Additionally, the “corrected” version of the filing that the duo submitted still contained several of the errors that were “specifically discussed” during the April hearing. Wang wrote (citations and brackets omitted):
For instance, the “correct” version still relies on Perrin v. Anderson, for the proposition that: In defamation actions particularly, courts routinely admit evidence probative of truthfulness given that a plaintiff’s reputation and credibility are directly at issue.

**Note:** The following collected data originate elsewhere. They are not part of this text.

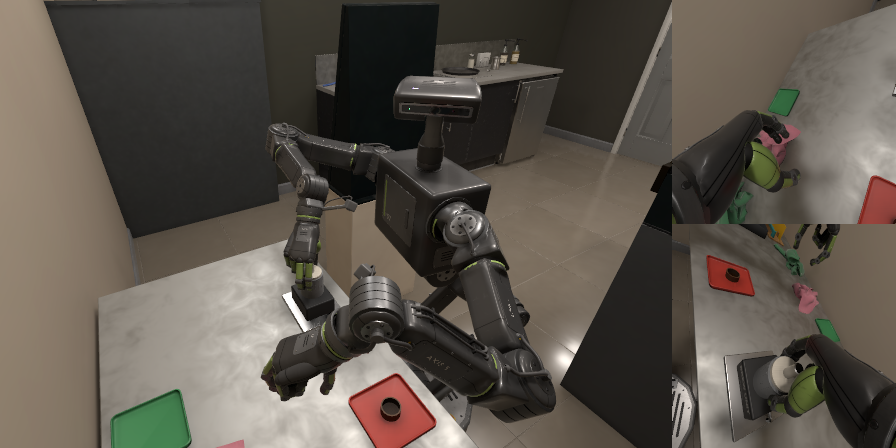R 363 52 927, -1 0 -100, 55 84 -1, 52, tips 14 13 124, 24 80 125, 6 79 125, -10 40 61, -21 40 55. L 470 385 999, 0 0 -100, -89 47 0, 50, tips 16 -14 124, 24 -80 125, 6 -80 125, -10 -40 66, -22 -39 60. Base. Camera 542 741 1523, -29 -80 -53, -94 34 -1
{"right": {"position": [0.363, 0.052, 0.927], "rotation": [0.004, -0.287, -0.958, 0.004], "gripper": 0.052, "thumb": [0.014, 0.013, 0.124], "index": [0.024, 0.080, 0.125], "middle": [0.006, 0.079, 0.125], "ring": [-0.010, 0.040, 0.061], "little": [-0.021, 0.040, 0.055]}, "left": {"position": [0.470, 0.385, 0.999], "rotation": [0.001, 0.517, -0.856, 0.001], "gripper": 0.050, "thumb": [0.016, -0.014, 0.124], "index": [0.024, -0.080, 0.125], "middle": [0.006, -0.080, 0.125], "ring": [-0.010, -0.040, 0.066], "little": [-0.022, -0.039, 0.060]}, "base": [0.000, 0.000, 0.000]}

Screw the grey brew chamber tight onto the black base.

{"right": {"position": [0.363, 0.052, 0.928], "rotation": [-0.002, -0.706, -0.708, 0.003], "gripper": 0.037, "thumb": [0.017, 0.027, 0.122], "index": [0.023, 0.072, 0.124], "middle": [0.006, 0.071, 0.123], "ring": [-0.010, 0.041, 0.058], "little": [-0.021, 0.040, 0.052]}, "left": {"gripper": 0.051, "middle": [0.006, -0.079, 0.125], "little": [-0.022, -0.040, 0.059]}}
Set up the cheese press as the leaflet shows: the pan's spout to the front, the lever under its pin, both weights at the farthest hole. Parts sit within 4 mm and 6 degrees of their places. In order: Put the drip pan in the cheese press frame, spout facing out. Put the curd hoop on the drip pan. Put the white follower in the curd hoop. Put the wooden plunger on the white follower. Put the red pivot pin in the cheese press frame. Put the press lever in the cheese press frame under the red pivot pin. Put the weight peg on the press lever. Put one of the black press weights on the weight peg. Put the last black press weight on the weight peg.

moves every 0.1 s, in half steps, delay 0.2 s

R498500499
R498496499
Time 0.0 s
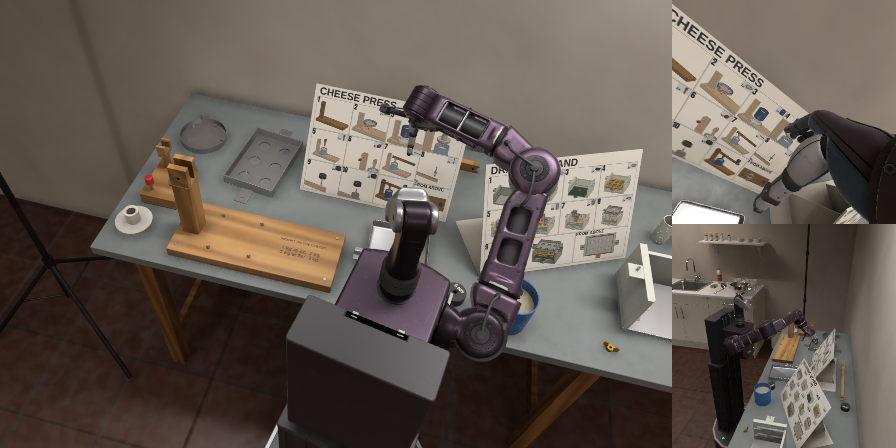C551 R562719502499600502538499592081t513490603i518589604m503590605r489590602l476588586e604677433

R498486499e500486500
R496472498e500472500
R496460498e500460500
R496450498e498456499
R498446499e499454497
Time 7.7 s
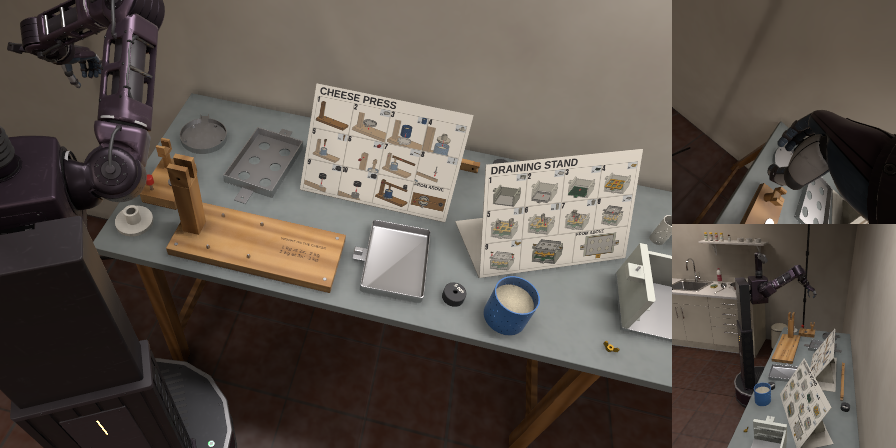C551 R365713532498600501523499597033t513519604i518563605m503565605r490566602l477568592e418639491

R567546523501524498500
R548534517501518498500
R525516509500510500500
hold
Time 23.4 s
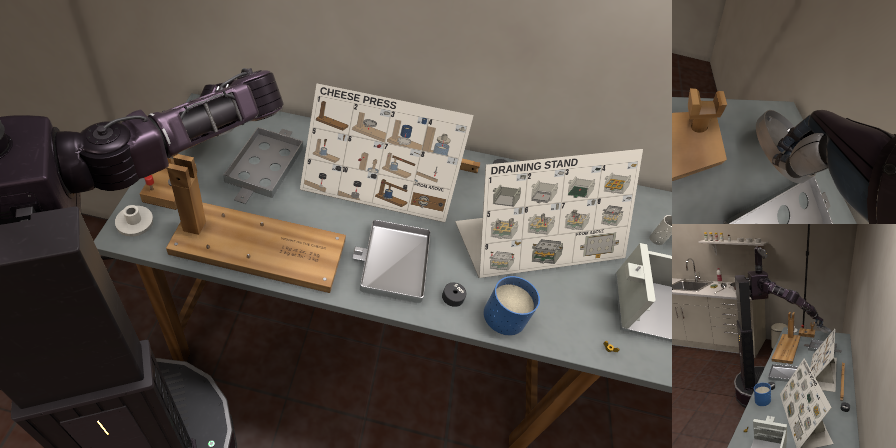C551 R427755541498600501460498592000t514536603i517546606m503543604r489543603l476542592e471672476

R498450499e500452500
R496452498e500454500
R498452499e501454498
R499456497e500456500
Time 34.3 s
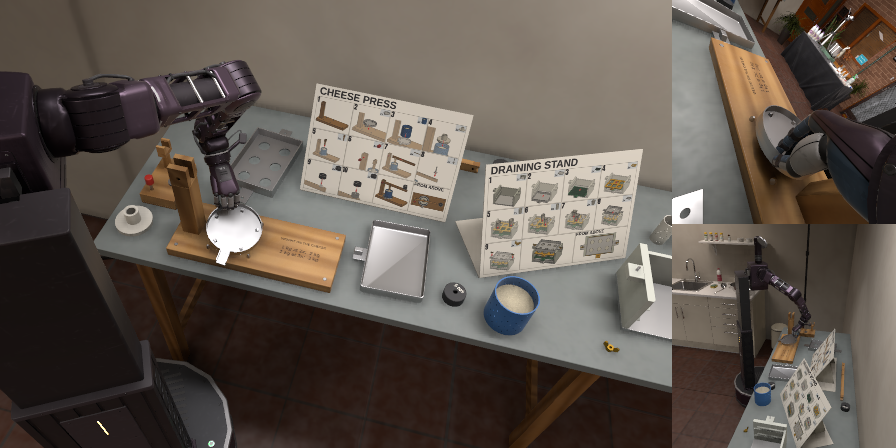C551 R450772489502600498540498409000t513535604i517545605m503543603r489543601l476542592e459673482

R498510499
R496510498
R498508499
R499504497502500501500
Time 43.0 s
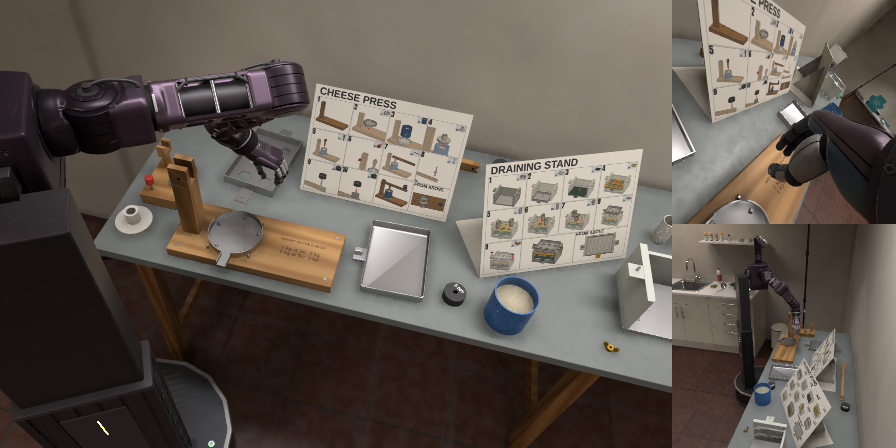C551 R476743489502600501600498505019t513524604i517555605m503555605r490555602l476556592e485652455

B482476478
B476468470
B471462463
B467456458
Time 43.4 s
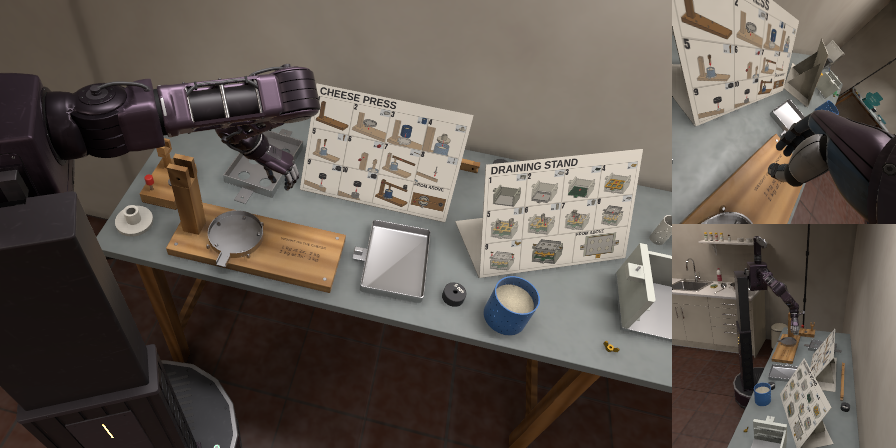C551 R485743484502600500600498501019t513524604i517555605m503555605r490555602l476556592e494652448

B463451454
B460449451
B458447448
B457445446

But Perrin is a civil rights, not defamation, case, and it says nothing about “whether courts routinely admit evidence probative of truthfulness in defamation actions.” Rather, the only reference to defamation is as an example of where the existence or nonexistence of a character trait may be directly at issue because the trait itself determines the rights and liabilities of the parties.
Wang also took issue with Kachouroff saying the AI-related ordeal represented “a clear deviation from what my practice has been” and his claim that it was “just as reasonable to presume that the document could have been a mistake, especially when I commented during the hearing that this must have been a draft.”
The judge said that Kachouroff’s assertion was “belied by similar conduct before a different federal court.”
“The Court takes judicial notice that, just seven days after this Court issued the Order to Show Cause, the same defense counsel team quietly filed two Notices of Errata regarding their briefing in Pelishek v. City of Sheboygan,” she wrote. “Those errata demonstrate the same type of errors in the filed Opposition, including citations to cases that do not exist.”